Process capabilities: = cap_net_raw+i
Current: = cap_net_raw+i
Bounding set =cap_chown,cap_dac_override,cap_dac_read_search,cap_fowner,cap_fsetid,cap_kill,cap_setgid,cap_setuid,cap_setpcap,cap_linux_immutable,cap_net_bind_service,cap_net_broadcast,cap_net_admin,cap_net_raw,cap_ipc_lock,cap_ipc_owner,cap_sys_module,cap_sys_rawio,cap_sys_chroot,cap_sys_ptrace,cap_sys_pacct,cap_sys_admin,cap_sys_boot,cap_sys_nice,cap_sys_resource,cap_sys_time,cap_sys_tty_config,cap_mknod,cap_lease,cap_audit_write,cap_audit_control,cap_setfcap,cap_mac_override,cap_mac_admin,cap_syslog,cap_wake_alarm,cap_block_suspend,cap_audit_read
Securebits: 00/0x0/1'b0
 secure-noroot: no (unlocked)
 secure-no-suid-fixup: no (unlocked)
 secure-keep-caps: no (unlocked)
uid=0(root)
gid=0(root)
groups=0(root)

说明当前进程和执行的进程capsh都有inheritable set not empty only。但是,如果我注释行 rc = seccomp_load(ctx);,情况就不同了:

Process capabilities: = cap_net_raw+i
Current: = cap_net_raw+eip cap_chown,cap_dac_override,cap_dac_read_search,cap_fowner,cap_fsetid,cap_kill,cap_setgid,cap_setuid,cap_setpcap,cap_linux_immutable,cap_net_bind_service,cap_net_broadcast,cap_net_admin,cap_ipc_lock,cap_ipc_owner,cap_sys_module,cap_sys_rawio,cap_sys_chroot,cap_sys_ptrace,cap_sys_pacct,cap_sys_admin,cap_sys_boot,cap_sys_nice,cap_sys_resource,cap_sys_time,cap_sys_tty_config,cap_mknod,cap_lease,cap_audit_write,cap_audit_control,cap_setfcap,cap_mac_override,cap_mac_admin,cap_syslog,cap_wake_alarm,cap_block_suspend,cap_audit_read+ep
Bounding set =cap_chown,cap_dac_override,cap_dac_read_search,cap_fowner,cap_fsetid,cap_kill,cap_setgid,cap_setuid,cap_setpcap,cap_linux_immutable,cap_net_bind_service,cap_net_broadcast,cap_net_admin,cap_net_raw,cap_ipc_lock,cap_ipc_owner,cap_sys_module,cap_sys_rawio,cap_sys_chroot,cap_sys_ptrace,cap_sys_pacct,cap_sys_admin,cap_sys_boot,cap_sys_nice,cap_sys_resource,cap_sys_time,cap_sys_tty_config,cap_mknod,cap_lease,cap_audit_write,cap_audit_control,cap_setfcap,cap_mac_override,cap_mac_admin,cap_syslog,cap_wake_alarm,cap_block_suspend,cap_audit_read
Securebits: 00/0x0/1'b0
 secure-noroot: no (unlocked)
 secure-no-suid-fixup: no (unlocked)
 secure-keep-caps: no (unlocked)
uid=0(root)
gid=0(root)
groups=0(root)

之前execve(),结果同上。但在那之后,所有其他功能都回到允许和有效的集合中。

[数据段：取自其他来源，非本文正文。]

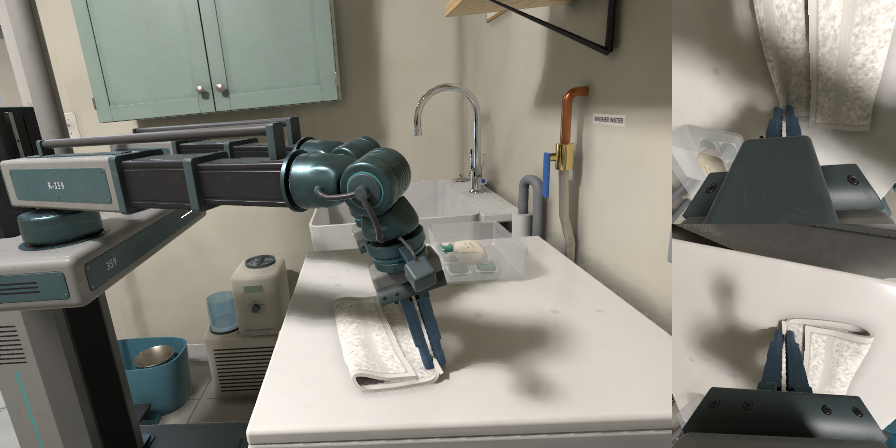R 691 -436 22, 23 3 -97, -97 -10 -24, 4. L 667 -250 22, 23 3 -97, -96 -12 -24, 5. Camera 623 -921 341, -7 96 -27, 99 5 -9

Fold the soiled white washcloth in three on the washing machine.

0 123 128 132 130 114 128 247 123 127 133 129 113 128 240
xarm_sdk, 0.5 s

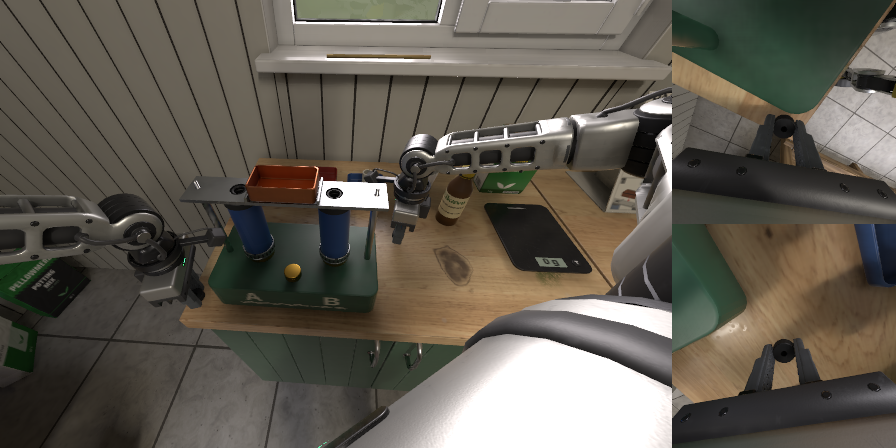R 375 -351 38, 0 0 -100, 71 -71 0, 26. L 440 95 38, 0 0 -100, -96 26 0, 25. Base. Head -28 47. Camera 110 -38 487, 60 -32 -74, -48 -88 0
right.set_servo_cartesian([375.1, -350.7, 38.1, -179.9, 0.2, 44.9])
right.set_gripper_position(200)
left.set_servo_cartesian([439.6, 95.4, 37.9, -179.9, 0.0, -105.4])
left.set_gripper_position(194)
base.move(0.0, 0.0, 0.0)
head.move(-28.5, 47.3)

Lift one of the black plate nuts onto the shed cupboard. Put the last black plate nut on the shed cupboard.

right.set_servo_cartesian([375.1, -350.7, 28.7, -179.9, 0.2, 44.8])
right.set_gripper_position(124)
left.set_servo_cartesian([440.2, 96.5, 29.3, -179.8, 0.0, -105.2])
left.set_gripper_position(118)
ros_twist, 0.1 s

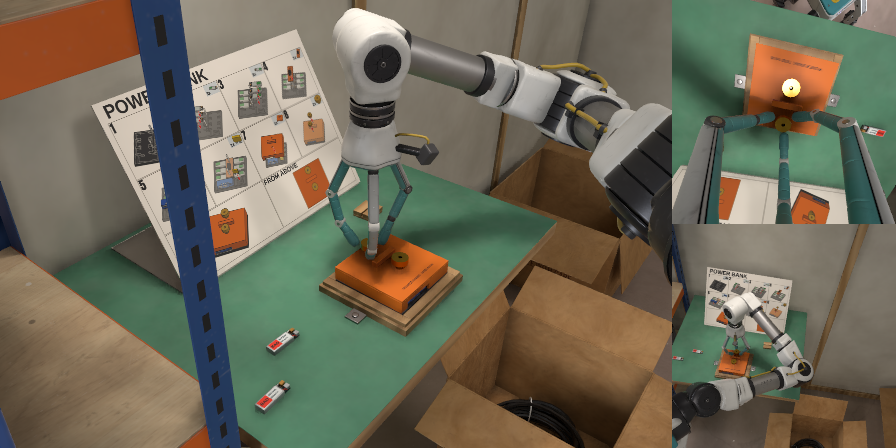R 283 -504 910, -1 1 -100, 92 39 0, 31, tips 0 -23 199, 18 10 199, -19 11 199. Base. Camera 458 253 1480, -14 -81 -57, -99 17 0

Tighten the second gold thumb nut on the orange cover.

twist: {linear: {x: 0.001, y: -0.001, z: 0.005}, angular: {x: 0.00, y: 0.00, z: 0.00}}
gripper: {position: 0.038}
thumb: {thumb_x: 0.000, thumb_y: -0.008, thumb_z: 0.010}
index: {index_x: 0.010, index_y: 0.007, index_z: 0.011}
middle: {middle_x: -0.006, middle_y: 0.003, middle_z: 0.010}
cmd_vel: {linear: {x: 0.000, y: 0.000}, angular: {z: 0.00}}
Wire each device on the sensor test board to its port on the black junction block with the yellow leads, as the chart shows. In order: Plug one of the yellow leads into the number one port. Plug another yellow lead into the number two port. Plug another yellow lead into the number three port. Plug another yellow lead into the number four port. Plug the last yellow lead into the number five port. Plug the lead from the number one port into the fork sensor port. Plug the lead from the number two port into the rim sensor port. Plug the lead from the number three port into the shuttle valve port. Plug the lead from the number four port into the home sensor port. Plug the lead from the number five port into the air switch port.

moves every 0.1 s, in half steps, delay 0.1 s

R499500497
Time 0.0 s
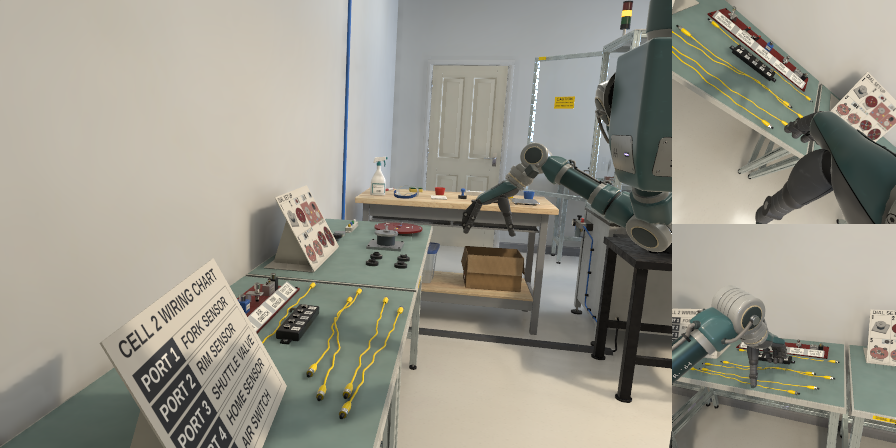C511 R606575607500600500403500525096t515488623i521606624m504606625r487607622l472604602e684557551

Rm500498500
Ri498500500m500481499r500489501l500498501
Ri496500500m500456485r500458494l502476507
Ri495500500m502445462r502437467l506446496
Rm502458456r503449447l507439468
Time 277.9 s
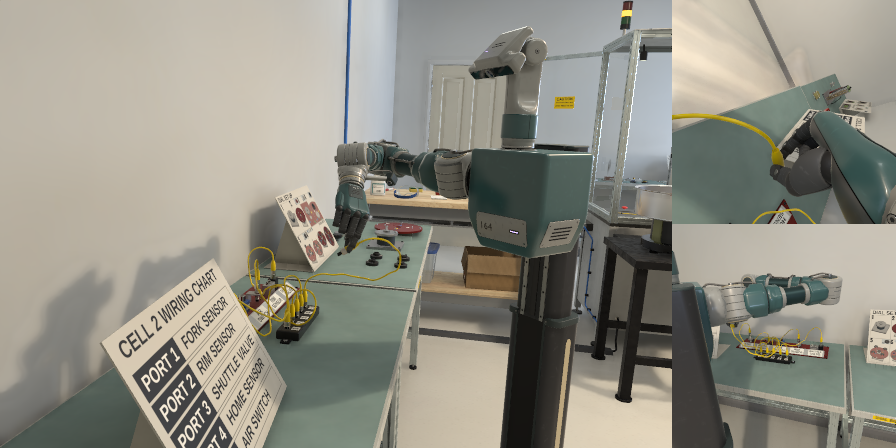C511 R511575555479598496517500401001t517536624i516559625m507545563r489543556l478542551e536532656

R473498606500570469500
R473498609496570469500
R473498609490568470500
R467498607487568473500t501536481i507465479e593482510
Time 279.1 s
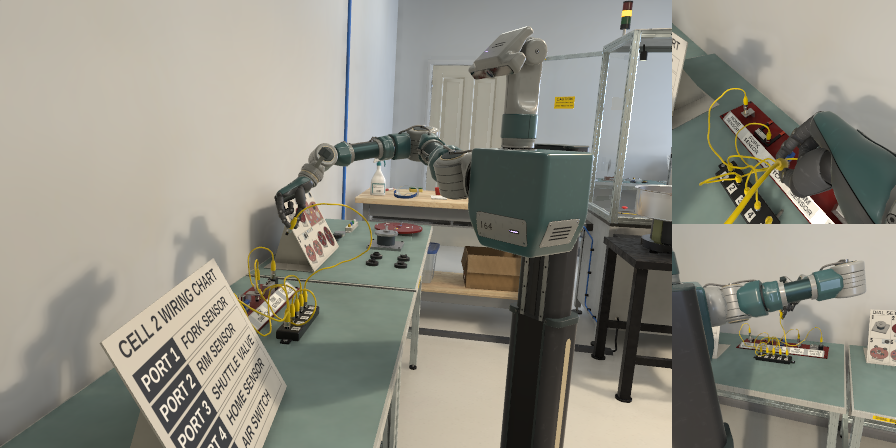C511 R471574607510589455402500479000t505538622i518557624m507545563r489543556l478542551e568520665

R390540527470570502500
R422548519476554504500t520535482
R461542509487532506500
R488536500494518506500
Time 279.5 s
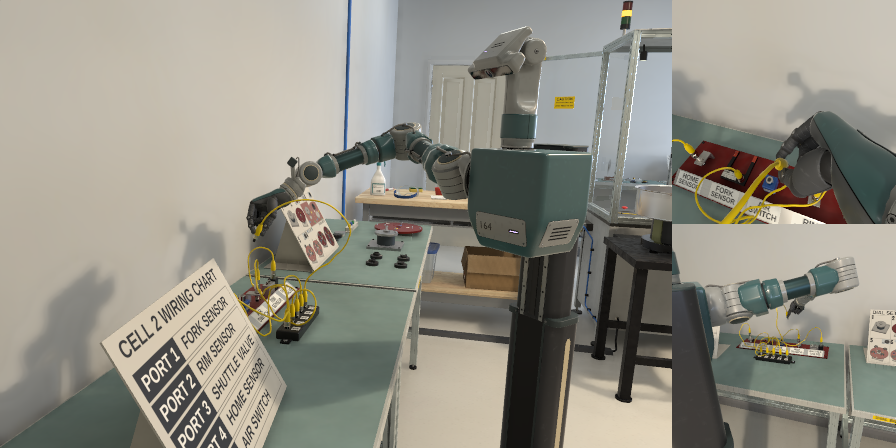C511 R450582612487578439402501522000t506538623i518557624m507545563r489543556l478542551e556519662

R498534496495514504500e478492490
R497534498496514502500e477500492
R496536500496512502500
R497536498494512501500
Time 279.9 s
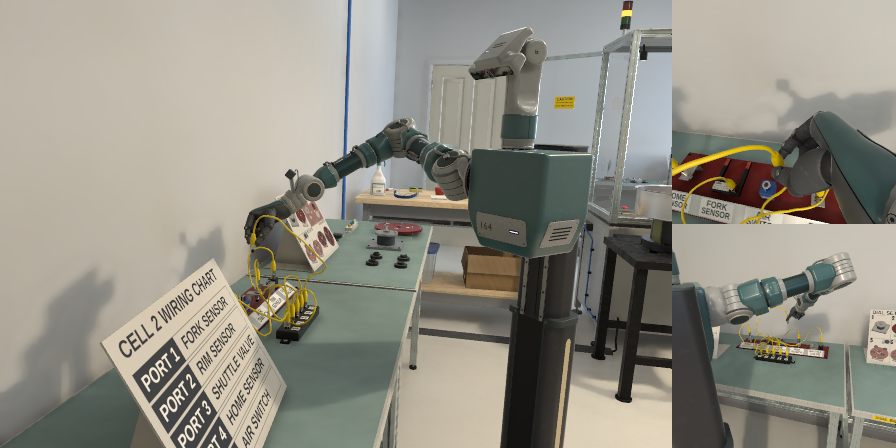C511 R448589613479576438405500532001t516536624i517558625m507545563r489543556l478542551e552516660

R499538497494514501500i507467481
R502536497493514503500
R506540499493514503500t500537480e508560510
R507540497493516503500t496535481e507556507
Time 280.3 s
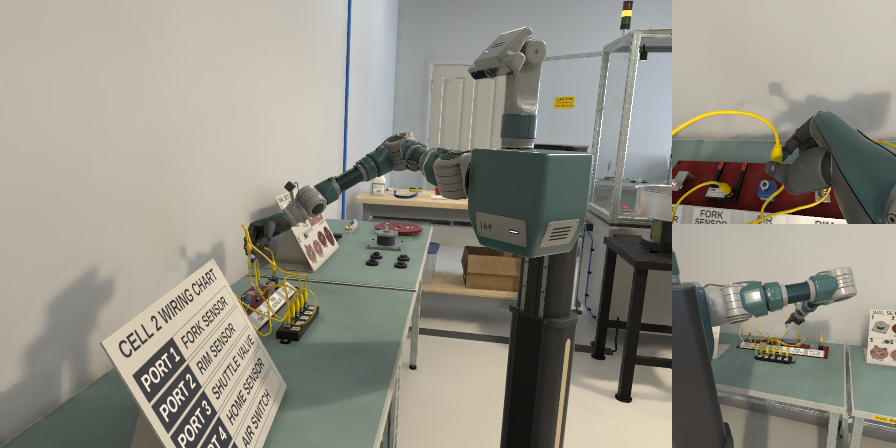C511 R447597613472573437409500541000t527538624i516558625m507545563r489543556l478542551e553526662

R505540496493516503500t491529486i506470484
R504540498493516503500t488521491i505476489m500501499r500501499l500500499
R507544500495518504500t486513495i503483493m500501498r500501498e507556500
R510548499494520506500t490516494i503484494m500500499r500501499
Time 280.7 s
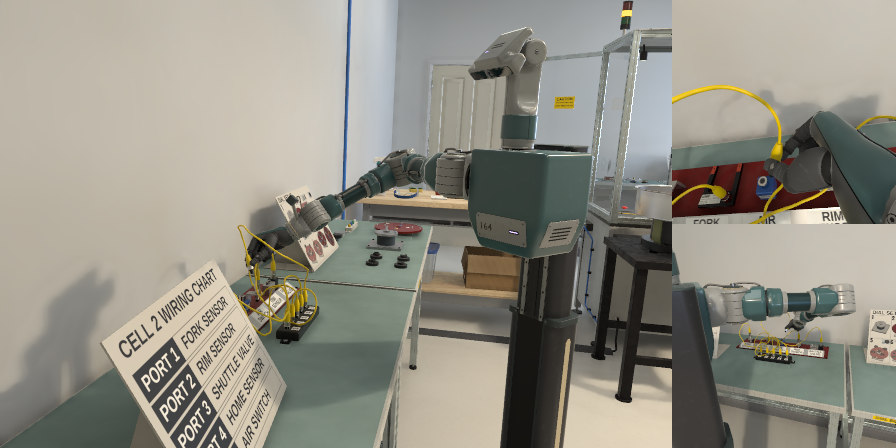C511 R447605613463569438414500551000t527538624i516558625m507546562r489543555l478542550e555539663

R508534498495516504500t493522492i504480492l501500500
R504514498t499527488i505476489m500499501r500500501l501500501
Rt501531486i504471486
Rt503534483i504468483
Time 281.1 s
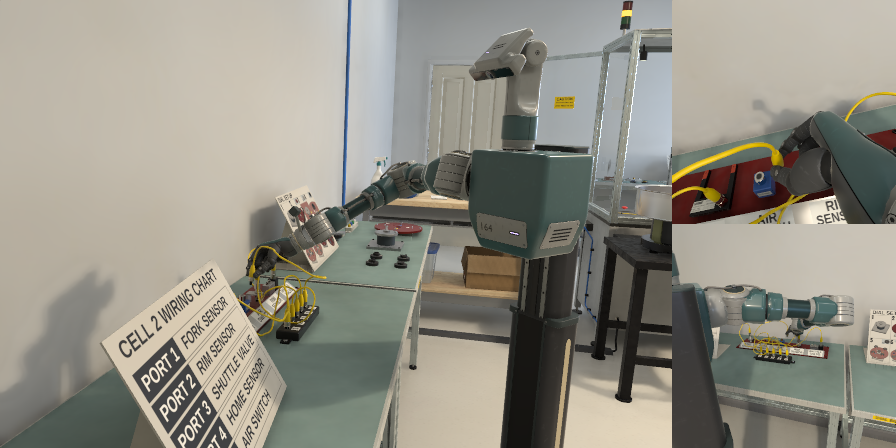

我查阅了capabilities(7),在手册中找到了以下内容:

Capabilities and execution of programs by root
       In order to mirror traditional UNIX semantics, the kernel performs
       special treatment of file capabilities when a process with UID 0
       (root) executes a program and when a set-user-ID-root program is exe‐
       cuted.

       After having performed any changes to the process effective ID that
       were triggered by the set-user-ID mode bit of the binary—e.g.,
       switching the effective user ID to 0 (root) because a set-user-ID-
       root program was executed—the kernel calculates the file capability
       sets as follows:

       1. If the real or effective user ID of the process is 0 (root), then
          the file inheritable and permitted sets are ignored; instead they
          are notionally considered to be all ones (i.e., all capabilities
          enabled).  (There is one exception to this behavior, described
          below in Set-user-ID-root programs that have file capabilities.)

       2. If the effective user ID of the process is 0 (root) or the file
          effective bit is in fact enabled, then the file effective bit is
          notionally defined to be one (enabled).

       These notional values for the file's capability sets are then used as
       described above to calculate the transformation of the process's
       capabilities during execve(2).

       Thus, when a process with nonzero UIDs execve(2)s a set-user-ID-root
       program that does not have capabilities attached, or when a process
       whose real and effective UIDs are zero execve(2)s a program, the cal‐
       culation of the process's new permitted capabilities simplifies to:

           P'(permitted)   = P(inheritable) | P(bounding)

           P'(effective)   = P'(permitted)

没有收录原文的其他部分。